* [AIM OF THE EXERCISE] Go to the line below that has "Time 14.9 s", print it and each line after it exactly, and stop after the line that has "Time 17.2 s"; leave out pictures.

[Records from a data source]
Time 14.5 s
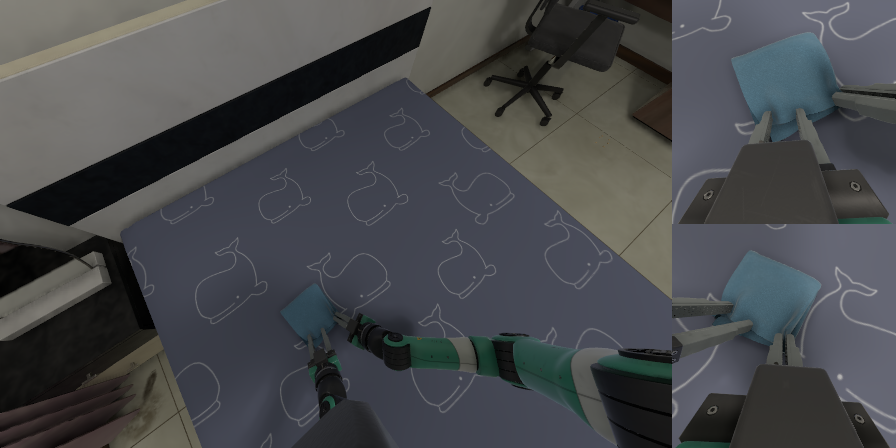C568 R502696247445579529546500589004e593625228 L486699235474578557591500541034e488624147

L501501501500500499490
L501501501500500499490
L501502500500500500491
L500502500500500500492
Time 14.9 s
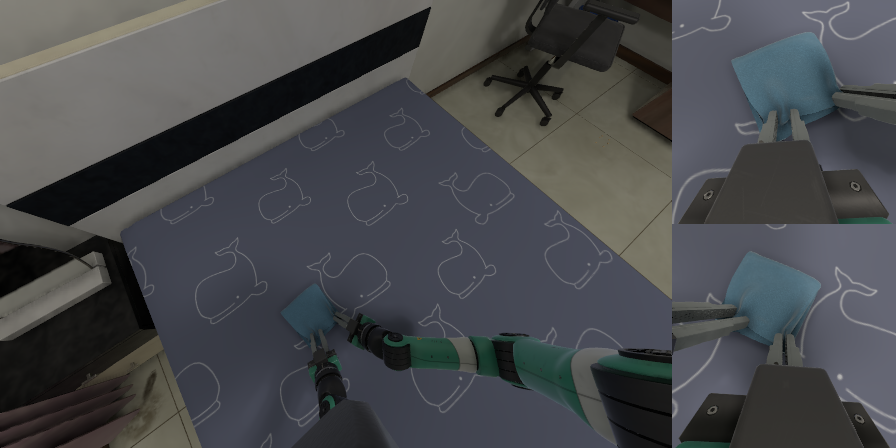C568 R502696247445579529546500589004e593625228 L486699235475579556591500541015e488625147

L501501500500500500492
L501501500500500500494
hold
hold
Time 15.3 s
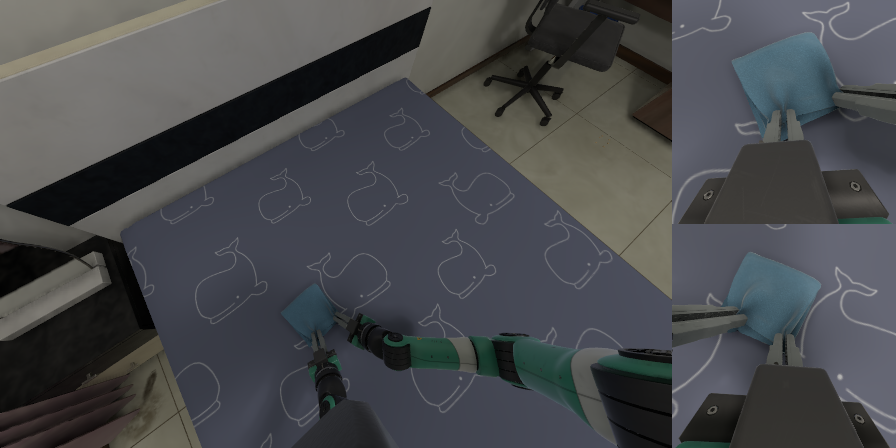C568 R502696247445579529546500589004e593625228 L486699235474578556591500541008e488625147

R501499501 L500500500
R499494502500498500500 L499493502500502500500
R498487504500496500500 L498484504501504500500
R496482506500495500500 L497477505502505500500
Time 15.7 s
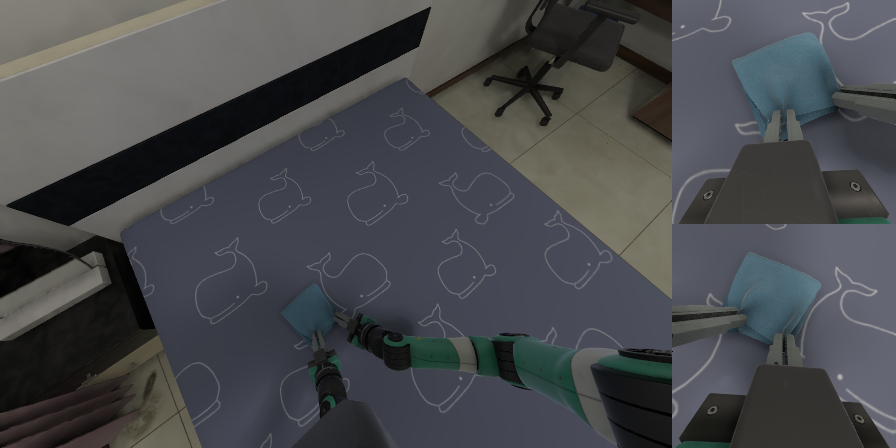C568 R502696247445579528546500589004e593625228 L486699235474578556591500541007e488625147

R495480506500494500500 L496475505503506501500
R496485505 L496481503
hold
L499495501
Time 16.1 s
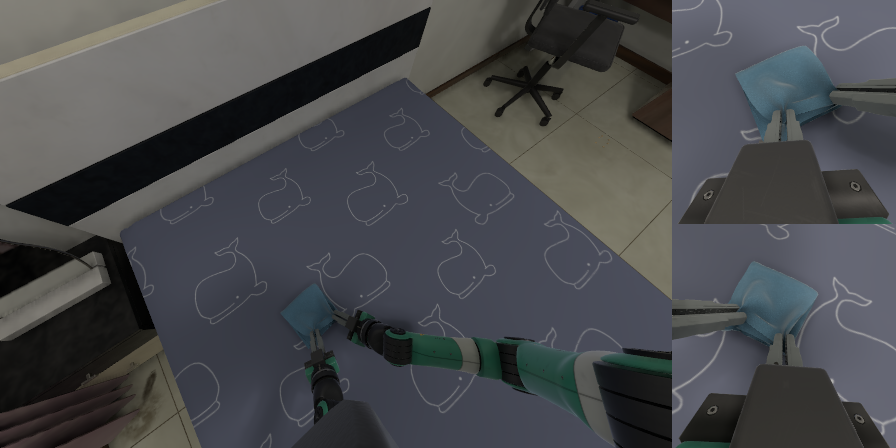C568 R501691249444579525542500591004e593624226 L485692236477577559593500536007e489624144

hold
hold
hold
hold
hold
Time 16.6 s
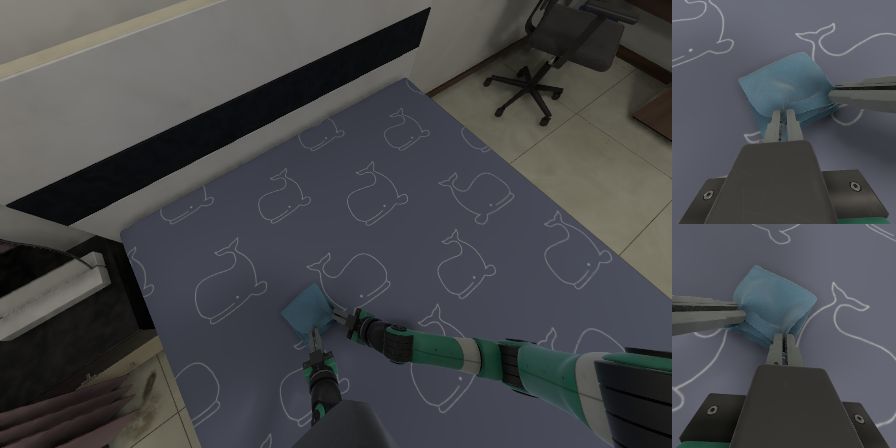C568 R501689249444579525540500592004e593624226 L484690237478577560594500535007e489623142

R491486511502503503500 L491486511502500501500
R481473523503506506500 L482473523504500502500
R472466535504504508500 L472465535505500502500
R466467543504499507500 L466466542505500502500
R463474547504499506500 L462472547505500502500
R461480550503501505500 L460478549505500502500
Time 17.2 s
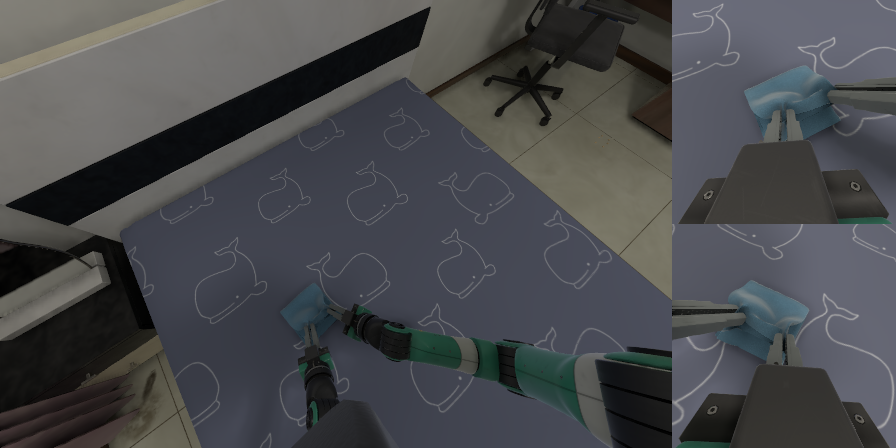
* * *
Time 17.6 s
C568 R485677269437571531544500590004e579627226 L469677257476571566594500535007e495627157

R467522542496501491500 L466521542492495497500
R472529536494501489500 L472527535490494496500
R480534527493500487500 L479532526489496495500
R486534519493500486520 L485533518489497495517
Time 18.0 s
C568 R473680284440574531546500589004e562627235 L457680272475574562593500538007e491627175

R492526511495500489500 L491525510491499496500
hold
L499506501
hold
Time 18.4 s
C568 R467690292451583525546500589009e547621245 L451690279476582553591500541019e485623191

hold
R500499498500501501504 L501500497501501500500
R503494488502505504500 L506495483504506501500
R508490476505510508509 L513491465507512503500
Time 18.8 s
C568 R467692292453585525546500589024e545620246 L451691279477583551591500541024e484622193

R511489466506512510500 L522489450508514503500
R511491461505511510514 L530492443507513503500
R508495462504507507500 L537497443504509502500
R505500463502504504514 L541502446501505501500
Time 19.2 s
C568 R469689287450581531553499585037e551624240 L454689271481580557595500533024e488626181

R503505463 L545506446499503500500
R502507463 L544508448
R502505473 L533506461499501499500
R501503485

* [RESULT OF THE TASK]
Time 14.9 s
C568 R502696247445579529546500589004e593625228 L486699235475579556591500541015e488625147

L501501500500500500492
L501501500500500500494
hold
hold
Time 15.3 s
C568 R502696247445579529546500589004e593625228 L486699235474578556591500541008e488625147

R501499501 L500500500
R499494502500498500500 L499493502500502500500
R498487504500496500500 L498484504501504500500
R496482506500495500500 L497477505502505500500
Time 15.7 s
C568 R502696247445579528546500589004e593625228 L486699235474578556591500541007e488625147

R495480506500494500500 L496475505503506501500
R496485505 L496481503
hold
L499495501
Time 16.1 s
C568 R501691249444579525542500591004e593624226 L485692236477577559593500536007e489624144

hold
hold
hold
hold
hold
Time 16.6 s
C568 R501689249444579525540500592004e593624226 L484690237478577560594500535007e489623142

R491486511502503503500 L491486511502500501500
R481473523503506506500 L482473523504500502500
R472466535504504508500 L472465535505500502500
R466467543504499507500 L466466542505500502500
R463474547504499506500 L462472547505500502500
R461480550503501505500 L460478549505500502500
Time 17.2 s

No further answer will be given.